Online verlieben – Was spricht dafür, was dagegen?

Selbstverständlich kann man online unglaublich viele Nachrichten, Informationen und auch Gefühle austauschen. Man wird viel über sich und sein Leben dabei verraten und der andere wird auch tatsächlich am Leben teilhaben können. Schon lange vor dem ersten Treffen glaubt man den anderen also zu kennen. Weiß man dann nicht, mit wem man es zu tun hat?

Pro:

  • So viele Stunden sind mit mailen und chatten vergangen, dass es kaum ein Thema gibt, das nicht angesprochen worden ist. Man kennt sein Gegenüber also tatsächlich sehr genau.
  • Viele Stunden an Gesprächen sind vergangen, in denen man sich alles erzählt hat.
  • Alle Lieblingsdinge des Alltags sind bekannt, die Wellenlänge ist absolut gleich.
  • Jedes einzelne Detail des Aussehens ist durch die Fotos, die ausgetauscht wurden, bekannt – jedes Lachfältchen, die Augenfarbe, die Mimik...
  • Die Lebensziele und Vorstellungen sind gleich, alles was jetzt nur noch fehlt, ist ein Kuss in der Realität.
  • Die wissenschaftlichen Untersuchungen geben der Theorie Recht, weil Partnerschaften, die online entstanden sind, einfach dauerhafter und stabiler sind.


Contra:

  • Letztendlich zählt doch der reale Blick in die Augen, die Ausstrahlung, die Stimme und sogar der Geruch des anderen – kann man sich wirklich „riechen“?
  • Es ist doch das Gesamtbild, was zählt: Die Körperhaltung, die Gesten, die Mimik...
  • Vieles kann bei der Übermittlung von Nachrichten, Bildern und Videos ausgeblendet werden – es ist immer nur ein Teil der echten Persönlichkeit

Wie lautet nun das Fazit zum Verlieben im Internet?
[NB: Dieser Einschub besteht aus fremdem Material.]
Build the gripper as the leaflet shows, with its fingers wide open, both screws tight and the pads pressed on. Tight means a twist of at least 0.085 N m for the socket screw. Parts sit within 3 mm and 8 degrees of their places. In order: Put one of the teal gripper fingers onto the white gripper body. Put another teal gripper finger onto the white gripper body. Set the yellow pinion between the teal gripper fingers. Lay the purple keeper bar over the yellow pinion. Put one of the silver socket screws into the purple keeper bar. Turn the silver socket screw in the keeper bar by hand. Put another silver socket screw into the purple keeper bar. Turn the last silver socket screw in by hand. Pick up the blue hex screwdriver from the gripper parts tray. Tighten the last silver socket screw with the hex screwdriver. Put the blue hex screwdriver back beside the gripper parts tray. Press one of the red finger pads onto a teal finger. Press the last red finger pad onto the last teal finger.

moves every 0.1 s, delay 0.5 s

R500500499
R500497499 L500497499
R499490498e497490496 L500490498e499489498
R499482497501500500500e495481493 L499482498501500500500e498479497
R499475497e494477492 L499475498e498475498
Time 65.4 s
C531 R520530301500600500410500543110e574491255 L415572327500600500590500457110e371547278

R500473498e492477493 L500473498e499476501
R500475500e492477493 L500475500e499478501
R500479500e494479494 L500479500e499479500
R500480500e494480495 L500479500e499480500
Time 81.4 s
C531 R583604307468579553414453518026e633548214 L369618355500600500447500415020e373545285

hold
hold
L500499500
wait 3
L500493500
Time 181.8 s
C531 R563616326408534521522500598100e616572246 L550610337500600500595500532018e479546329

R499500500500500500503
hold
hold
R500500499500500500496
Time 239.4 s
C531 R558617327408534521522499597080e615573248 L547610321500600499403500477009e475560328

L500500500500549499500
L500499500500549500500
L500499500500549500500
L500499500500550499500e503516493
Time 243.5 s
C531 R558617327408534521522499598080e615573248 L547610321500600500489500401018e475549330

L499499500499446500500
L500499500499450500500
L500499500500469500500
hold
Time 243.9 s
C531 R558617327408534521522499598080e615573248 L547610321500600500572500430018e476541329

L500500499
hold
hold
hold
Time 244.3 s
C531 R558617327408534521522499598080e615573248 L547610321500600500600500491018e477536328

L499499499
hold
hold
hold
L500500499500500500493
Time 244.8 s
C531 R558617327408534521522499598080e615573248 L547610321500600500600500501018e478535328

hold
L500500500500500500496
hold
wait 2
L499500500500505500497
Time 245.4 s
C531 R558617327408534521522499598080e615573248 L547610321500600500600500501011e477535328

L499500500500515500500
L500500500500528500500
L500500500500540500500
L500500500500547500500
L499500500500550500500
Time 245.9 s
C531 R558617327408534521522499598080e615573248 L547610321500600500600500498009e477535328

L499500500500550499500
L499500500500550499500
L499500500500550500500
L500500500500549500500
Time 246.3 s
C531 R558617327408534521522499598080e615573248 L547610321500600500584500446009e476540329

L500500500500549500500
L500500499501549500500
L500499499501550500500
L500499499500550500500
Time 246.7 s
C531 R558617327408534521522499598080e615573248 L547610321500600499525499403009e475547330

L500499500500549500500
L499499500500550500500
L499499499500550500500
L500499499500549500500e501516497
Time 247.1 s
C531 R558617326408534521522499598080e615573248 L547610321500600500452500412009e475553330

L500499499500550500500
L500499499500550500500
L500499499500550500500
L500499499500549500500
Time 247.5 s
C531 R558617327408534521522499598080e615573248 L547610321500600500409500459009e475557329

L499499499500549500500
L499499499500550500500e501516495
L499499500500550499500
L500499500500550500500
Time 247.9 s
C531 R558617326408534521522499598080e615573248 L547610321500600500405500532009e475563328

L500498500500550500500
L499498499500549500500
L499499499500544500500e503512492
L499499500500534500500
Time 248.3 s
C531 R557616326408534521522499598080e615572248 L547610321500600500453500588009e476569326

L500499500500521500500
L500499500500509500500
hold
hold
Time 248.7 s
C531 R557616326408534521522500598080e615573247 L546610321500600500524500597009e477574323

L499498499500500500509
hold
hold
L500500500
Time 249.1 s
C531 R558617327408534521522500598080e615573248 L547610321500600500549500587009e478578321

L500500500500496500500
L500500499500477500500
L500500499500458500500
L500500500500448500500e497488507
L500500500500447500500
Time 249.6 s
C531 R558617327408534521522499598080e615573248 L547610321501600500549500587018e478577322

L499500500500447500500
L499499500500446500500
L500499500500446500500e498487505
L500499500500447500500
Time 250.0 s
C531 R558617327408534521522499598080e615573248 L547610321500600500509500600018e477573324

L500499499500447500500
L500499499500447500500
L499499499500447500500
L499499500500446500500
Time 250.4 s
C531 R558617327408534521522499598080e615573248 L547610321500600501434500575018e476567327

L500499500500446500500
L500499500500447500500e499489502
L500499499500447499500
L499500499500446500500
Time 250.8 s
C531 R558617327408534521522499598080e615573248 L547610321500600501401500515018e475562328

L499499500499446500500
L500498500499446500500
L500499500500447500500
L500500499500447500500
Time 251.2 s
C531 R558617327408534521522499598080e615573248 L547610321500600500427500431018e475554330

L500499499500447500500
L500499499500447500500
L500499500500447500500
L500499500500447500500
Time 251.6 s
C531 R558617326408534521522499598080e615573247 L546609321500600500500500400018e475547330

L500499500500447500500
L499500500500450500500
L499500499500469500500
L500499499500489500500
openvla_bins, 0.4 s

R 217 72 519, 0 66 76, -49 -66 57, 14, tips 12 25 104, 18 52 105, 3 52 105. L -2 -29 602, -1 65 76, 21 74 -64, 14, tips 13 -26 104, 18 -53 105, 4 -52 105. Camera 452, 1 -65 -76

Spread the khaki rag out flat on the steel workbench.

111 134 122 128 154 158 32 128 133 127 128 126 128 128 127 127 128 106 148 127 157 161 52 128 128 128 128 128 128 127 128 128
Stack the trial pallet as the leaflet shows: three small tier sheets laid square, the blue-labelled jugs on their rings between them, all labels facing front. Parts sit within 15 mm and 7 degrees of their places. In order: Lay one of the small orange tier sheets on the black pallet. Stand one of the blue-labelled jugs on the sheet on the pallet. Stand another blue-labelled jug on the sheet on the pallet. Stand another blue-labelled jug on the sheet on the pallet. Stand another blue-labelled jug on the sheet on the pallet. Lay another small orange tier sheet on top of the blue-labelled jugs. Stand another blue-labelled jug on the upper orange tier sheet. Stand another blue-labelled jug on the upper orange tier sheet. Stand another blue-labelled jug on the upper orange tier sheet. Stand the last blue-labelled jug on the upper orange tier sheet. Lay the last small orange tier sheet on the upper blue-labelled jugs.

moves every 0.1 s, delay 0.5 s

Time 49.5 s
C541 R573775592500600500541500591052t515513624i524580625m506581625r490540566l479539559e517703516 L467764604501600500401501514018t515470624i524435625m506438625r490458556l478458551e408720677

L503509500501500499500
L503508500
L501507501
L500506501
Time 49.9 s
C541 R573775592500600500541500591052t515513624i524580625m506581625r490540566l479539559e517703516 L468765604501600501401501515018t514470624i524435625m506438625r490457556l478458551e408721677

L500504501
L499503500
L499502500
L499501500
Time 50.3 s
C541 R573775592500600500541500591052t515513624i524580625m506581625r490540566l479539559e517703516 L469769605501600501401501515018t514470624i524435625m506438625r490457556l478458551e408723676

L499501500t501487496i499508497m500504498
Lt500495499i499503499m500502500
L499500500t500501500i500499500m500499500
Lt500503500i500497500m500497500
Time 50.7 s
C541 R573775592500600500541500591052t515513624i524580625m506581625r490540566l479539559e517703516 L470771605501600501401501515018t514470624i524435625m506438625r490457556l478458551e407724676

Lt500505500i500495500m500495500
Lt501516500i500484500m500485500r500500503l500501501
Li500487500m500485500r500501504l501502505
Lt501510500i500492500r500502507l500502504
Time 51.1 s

Fakt ist und viele wissenschaftliche Untersuchungen geben dabei Recht: Das Verlieben im Internet ist möglich und diese Beziehungen sind letztlich stabiler und dauern signifikant länger als diejenigen, die im realen Leben geschlossen werden. Ein Grund dafür mag die längere Dauer der Kommunikation sein, bevor man sich wirklich gegenüber steht oder aber auch die ausgeklügelten Persönlichkeitsanalysen. Lange bevor man den anderen in der Realität trifft, weiß man schon, ob dieser Mensch überhaupt zu einem passt und das Lebensgefüge vervollständigt. Ob man dann schon in den anderen verliebt ist? Wer weiß? Fakt ist aber, dass das Internet der Wegbereiter für viele erfolgreiche Liebensbeziehungen ist. Warum also soll man seinen Lebenspartner nicht im Internet suchen? Der Trend und die Erfolgsgeschichten sprechen eine eindeutige Sprache.